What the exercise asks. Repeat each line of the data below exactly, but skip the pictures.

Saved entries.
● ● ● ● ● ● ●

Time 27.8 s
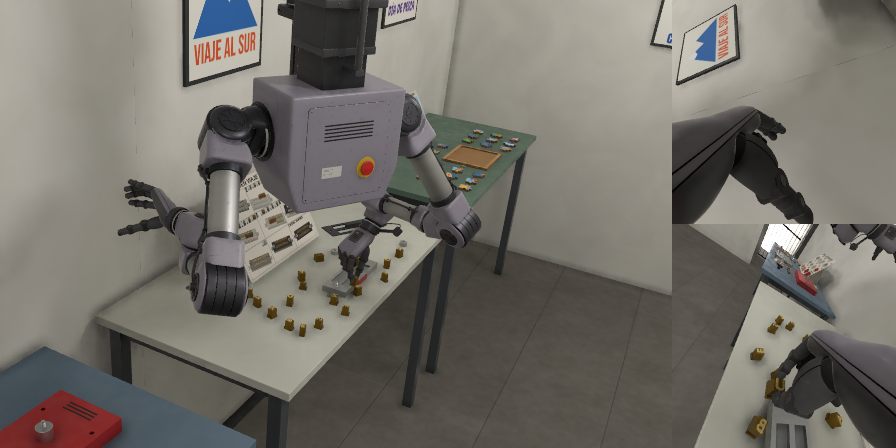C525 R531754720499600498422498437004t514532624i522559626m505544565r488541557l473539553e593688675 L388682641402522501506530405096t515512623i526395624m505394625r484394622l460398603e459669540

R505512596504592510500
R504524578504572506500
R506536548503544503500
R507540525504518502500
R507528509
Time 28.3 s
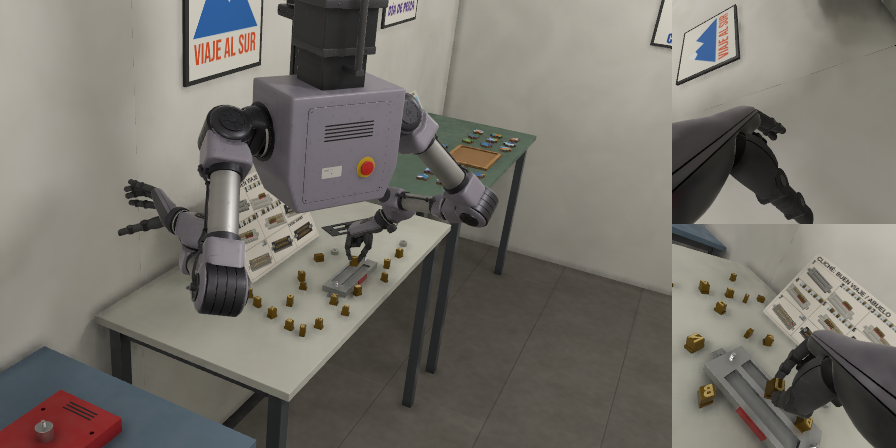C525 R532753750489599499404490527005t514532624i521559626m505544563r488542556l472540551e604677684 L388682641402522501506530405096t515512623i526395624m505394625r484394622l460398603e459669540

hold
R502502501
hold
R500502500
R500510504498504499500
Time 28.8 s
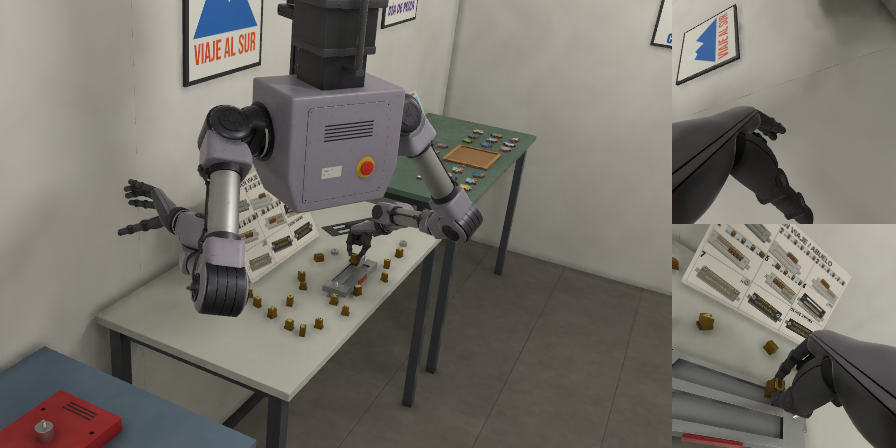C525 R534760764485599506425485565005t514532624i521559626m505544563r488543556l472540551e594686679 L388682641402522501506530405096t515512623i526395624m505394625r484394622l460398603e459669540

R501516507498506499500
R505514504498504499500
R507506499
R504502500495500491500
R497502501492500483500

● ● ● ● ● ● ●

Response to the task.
Time 27.8 s
C525 R531754720499600498422498437004t514532624i522559626m505544565r488541557l473539553e593688675 L388682641402522501506530405096t515512623i526395624m505394625r484394622l460398603e459669540

R505512596504592510500
R504524578504572506500
R506536548503544503500
R507540525504518502500
R507528509
Time 28.3 s
C525 R532753750489599499404490527005t514532624i521559626m505544563r488542556l472540551e604677684 L388682641402522501506530405096t515512623i526395624m505394625r484394622l460398603e459669540

hold
R502502501
hold
R500502500
R500510504498504499500
Time 28.8 s
C525 R534760764485599506425485565005t514532624i521559626m505544563r488543556l472540551e594686679 L388682641402522501506530405096t515512623i526395624m505394625r484394622l460398603e459669540

R501516507498506499500
R505514504498504499500
R507506499
R504502500495500491500
R497502501492500483500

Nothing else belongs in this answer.